Sendo o escopo o parâmetro mais importante de uma tradução, torna-se necessário admitir que uma tradução pode apresentar informações diferentes daquelas constantes no texto-fonte, uma vez que o objetivo do tradutor não consiste necessariamente em oferecer aos destinatários do texto-alvo a mesma informação oferecida pelo produtor original, mas tão-somente em oferecer-lhes a informação que julgar necessária da melhor forma possível em função do objetivo a ser atingido. Quando o escopo de uma tradução é fazer a imitação mais próxima possível da função e dos aspectos sintáticos, semânticos e pragmáticos do texto-fonte no texto-alvo, pode-se falar em uma tradução comunicativa: somente nesse caso é possível descrever a relação de uma tradução com o texto-fonte que lhe corresponde em termos de equivalência.

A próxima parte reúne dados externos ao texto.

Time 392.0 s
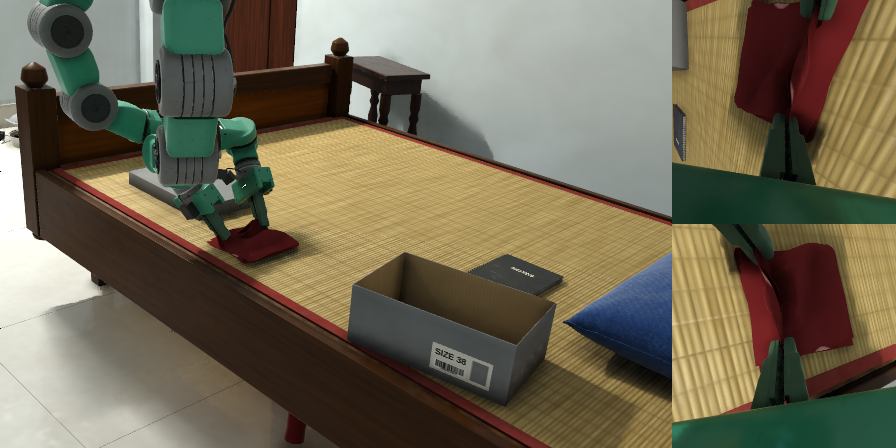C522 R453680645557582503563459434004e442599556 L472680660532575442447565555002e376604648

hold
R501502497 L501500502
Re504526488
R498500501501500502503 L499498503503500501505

A fim de possibilitar tanto a análise de originais e traduções como as especificações do escopo e da realização efetiva de uma tradução – bem como a fim de oferecer um método que permita resolver possíveis conflitos entre o escopo do texto original e o escopo pretendido para o texto traduzido –, as teorias especiais da teoria do escopo propõem uma tipologia top-down, que parte dos elementos textuais mais genéricos e torna-se gradativamente mais específica até chegar ao nível do espécime textual particular em que se trabalha.

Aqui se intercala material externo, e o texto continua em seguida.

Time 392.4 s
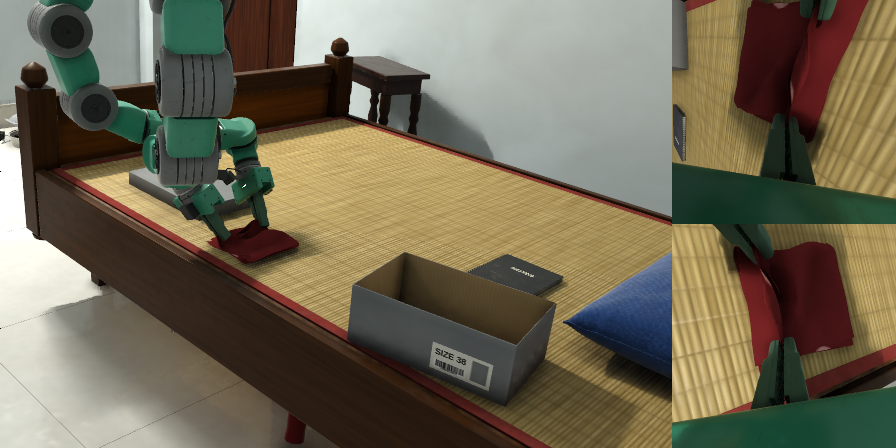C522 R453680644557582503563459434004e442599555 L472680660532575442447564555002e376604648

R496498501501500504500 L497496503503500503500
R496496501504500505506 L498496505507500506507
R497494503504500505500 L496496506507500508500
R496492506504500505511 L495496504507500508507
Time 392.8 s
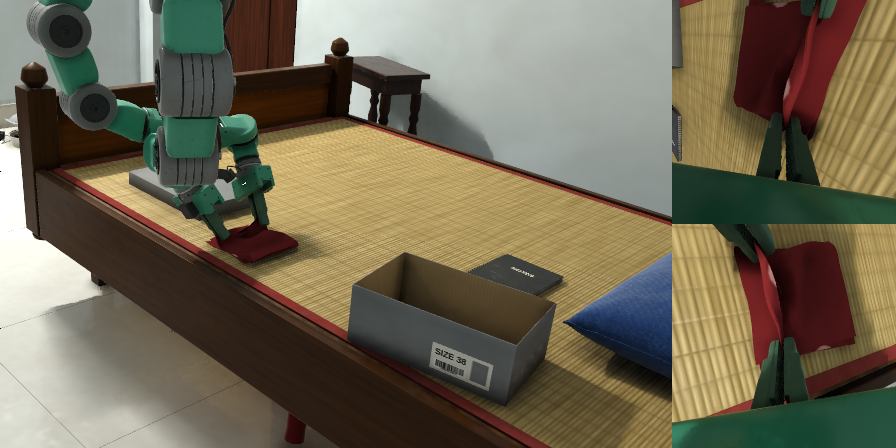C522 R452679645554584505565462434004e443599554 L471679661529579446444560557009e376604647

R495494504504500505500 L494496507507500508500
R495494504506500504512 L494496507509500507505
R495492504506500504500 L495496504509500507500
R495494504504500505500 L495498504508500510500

O primeiro nível de análise diz respeito ao tipo textual, que se divide em três: informativo, que tem como principal objetivo a transmissão de informação; expressivo, que tem como principal objetivo a apresentação de um texto artisticamente organizado; e operativo, que tem como principal objetivo a apresentação de um texto persuasivo. Dificilmente se encontram espécimes não-híbridos de qualquer uma dessas categorias, mas o tipo textual dominante pode e deve ser usado para resolver conflitos no interior de um mesmo texto. O segundo nível de análise diz respeito à variedade textual, definida como o conjunto de características supraindividuais observáveis em ações comunicativas recorrentes que apresentam padrões característicos de forma e de uso,

enquanto o terceiro e último nível de análise diz respeito às características do espécime textual considerado como texto único.